Avery v. Rhode Island Hospital

495 A.2d 254, 1985 R.I. LEXIS 551
CourtSupreme Court of Rhode Island
DecidedJuly 5, 1985
Docket83-106-Appeal
StatusPublished
Cited by5 cases

This text of 495 A.2d 254 (Avery v. Rhode Island Hospital) is published on Counsel Stack Legal Research, covering Supreme Court of Rhode Island primary law. Counsel Stack provides free access to over 12 million legal documents including statutes, case law, regulations, and constitutions.

Bluebook
Avery v. Rhode Island Hospital, 495 A.2d 254, 1985 R.I. LEXIS 551 (R.I. 1985).

Opinion

OPINION

MURRAY, Justice.

This is the plaintiffs appeal from the Superior Court judgment entered on December 3, 1982 dismissing the plaintiff’s complaint. The defendants’ motion to affirm the trial justice’s ruling regarding two amended counts was denied by us on December 15, 1983, and the defendants now file full briefs on their behalf.

On November 24, 1978, plaintiff, who is the wife of the decedent, Marshall F. Avery, brought this action against Rhode Island Hospital, Dr. Gerald Marsocci (a practicing physician at Rhode Island Hospital), and several unknown defendants seeking $2 million in compensatory and punitive damages.1 The original complaint alleged wrongful death, medical malpractice, and breach of a duty to hold the decedent’s body for a reasonable time, amongst other theories of liability.2 The matter was reached for trial on December 2,1982. After plaintiff’s opening statement, defendant Dr. Gerald Marsocci moved for a directed verdict. The court reserved decision on that motion. On December 3, 1982, on plaintiff’s voluntary motion, counts 1 through 8 and 11 through 17 were dropped. The plaintiff was granted leave to amend counts 9 and 10. Subsequently, defendants’ motion to dismiss was granted. This appeal ensued.

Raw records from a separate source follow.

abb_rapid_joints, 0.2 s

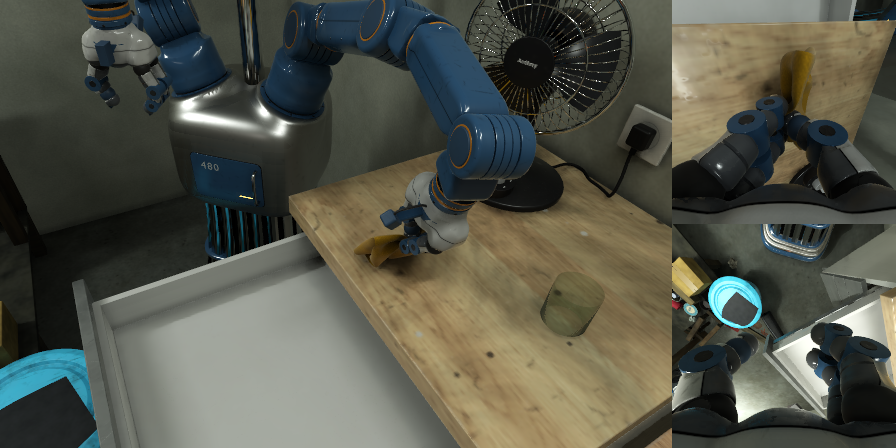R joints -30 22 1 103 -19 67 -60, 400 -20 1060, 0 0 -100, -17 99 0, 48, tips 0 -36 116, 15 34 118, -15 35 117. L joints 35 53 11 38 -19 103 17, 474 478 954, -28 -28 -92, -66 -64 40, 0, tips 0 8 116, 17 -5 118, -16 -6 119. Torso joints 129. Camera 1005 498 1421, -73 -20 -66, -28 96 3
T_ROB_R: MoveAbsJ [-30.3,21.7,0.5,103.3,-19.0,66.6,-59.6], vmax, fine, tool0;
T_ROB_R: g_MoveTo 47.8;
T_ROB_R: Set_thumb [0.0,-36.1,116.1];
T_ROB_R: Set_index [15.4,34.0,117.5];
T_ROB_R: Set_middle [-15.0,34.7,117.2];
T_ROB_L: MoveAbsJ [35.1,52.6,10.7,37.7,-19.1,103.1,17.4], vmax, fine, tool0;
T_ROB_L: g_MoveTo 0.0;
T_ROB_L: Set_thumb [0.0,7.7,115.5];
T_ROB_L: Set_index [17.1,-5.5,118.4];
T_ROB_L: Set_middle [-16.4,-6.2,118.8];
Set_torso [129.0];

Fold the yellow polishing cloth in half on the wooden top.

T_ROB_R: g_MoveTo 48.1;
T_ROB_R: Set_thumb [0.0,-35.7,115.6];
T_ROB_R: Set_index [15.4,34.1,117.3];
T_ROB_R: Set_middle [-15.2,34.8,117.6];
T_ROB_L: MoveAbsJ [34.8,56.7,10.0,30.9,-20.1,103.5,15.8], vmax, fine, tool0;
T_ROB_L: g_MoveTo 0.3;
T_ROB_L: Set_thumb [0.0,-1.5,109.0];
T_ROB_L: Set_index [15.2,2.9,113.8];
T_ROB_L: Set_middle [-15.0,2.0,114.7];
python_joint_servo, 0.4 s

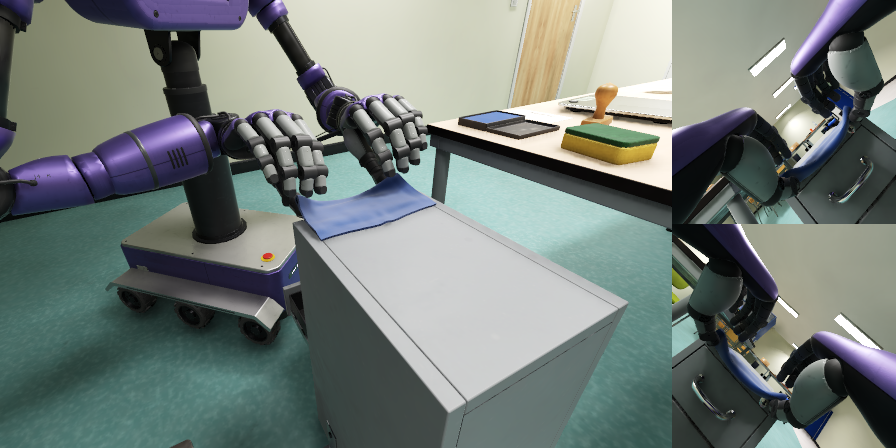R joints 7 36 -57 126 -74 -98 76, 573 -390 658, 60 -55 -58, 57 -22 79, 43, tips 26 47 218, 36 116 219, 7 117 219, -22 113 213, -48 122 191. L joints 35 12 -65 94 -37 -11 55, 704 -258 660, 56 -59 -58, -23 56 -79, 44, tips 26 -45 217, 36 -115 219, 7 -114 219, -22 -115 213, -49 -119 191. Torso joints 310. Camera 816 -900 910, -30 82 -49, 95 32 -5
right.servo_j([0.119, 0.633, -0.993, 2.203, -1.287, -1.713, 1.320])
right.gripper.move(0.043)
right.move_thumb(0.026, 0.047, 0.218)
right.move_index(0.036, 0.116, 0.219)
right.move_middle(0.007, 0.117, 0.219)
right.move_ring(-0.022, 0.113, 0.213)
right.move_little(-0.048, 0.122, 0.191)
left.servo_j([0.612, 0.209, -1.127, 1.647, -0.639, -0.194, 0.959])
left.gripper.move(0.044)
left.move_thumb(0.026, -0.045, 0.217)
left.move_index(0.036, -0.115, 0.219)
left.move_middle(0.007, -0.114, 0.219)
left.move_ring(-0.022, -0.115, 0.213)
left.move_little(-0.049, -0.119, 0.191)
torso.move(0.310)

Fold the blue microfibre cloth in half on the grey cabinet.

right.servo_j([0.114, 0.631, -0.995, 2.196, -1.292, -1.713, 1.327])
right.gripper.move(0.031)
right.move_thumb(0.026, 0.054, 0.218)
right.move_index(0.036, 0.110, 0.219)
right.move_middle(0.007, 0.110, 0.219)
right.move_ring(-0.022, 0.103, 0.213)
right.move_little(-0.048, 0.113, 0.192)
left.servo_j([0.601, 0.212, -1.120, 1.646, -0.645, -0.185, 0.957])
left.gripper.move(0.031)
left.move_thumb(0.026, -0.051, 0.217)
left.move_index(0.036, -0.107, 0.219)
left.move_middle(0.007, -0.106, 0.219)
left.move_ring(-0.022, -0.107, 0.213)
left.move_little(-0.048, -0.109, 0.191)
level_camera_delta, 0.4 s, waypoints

The remaining two counts, 9 and 10, essentially contain the same allegations regarding Rhode Island Hospital and Dr. Marsocci respectively. The complaint alleges that the husband died under these defendants’ medical management and care; that defendants owed her a duty, as a widow, to hold her husband’s body subject to her disposition plans; that despite such a duty, and with knowledge of a practice of the State Medical Examiner of removing certain body parts from cadavers referred to his office for examination, defendant Rhode Island Hospital transferred the body [256]*256to the medical examiner; that such defendants were not required by law to do so under such circumstances and had no consent from plaintiff to do so.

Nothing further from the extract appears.